Les limites du « tout répressif »

A l’instar des narcos au Mexique, les trafiquants français n’hésitent plus à commettre des atrocités et à le faire savoir « pour effrayer leurs adversaires ». Comme en octobre dernier à Marseille, où un adolescent de 15 ans avait été poignardé une cinquantaine de fois avant d’être brûlé vif par des membres d’un gang rival de la cité Félix-Pyat. «C’est aussi une manière d’envoyer un message à la population pour la terrifier et maintenir le secret dont les organisations criminelles ont besoin», analyse Frédéric Saliba.

Dans une autre affaire, la DZ Mafia, l’une des organisations qui gère les points de deal de la métropole phocéenne, a publié une vidéo dans laquelle elle se disait sans rapport avec le meurtre d’un chauffeur de VTC commis par un garçon de 14 ans. « De nombreux cartels mexicains communiquent ainsi, en revendiquant un crime ou, au contraire, en se disculpant.
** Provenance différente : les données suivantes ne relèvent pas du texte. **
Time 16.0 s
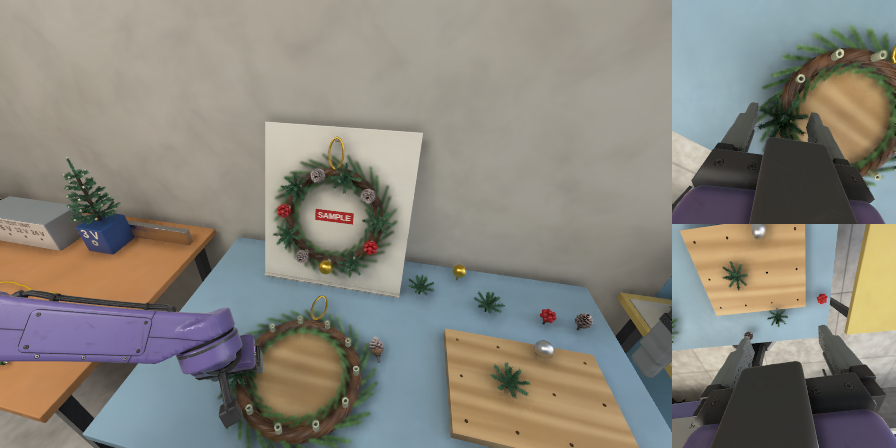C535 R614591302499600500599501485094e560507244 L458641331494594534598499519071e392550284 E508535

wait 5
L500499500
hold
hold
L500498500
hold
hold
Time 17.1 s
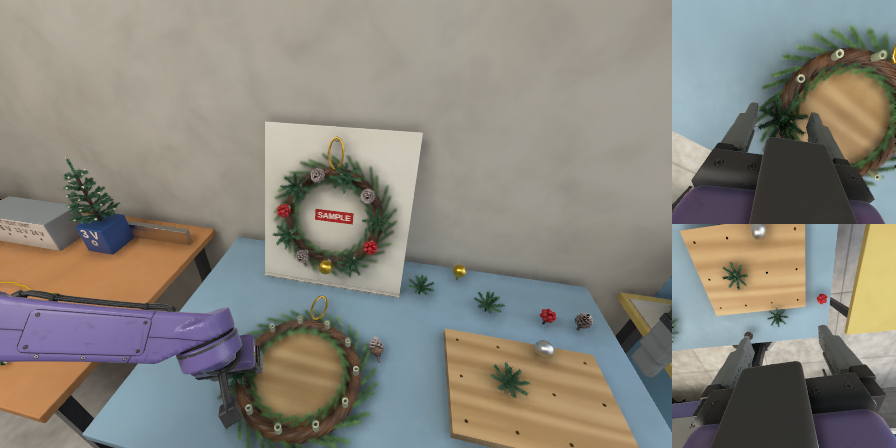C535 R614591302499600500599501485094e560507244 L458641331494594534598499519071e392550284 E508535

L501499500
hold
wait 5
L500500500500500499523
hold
Tout ce dont ils avaient besoin, c’était d’armes. Au Mexique, les individus disposent parfois de lance-roquettes ou d’autres armes lourdes», constate le journaliste. Il constate également que « les gangs en France – on ne peut pas encore vraiment parler de cartels – pratiquent de plus en plus le kidnapping, ce qui est une pratique très mexicaine ». Il note que « la narcoculture latina s’est répandue notamment avec les séries Netflix comme Narcos dont les criminels s’inspirent.
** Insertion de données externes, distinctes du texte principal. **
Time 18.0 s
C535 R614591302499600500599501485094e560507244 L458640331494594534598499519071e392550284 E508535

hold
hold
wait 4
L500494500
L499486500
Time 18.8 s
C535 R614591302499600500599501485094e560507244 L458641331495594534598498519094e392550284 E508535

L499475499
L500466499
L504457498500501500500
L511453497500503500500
La France, conclut-il, « n’est pas un narco-Etat (…) Nous ne sommes pas dans la situation du Mexique. Mais si nous ne faisons rien, nous pourrions y être dans quelques années. » Il regrette que la réponse soit souvent policière ou judiciaire, alors qu’elle devrait être « beaucoup plus globale ». Le « totalement répressif » semble, des deux côtés de l’océan, montrer ses limites, avec « des incidences et des conséquences dramatiques ».

*  » Cartels, Voyage au pays des Narcos », de Frédéric Saliba, paru le 4 septembre 2024 aux Editions du Rocher, 416 pages, 19,90 euros.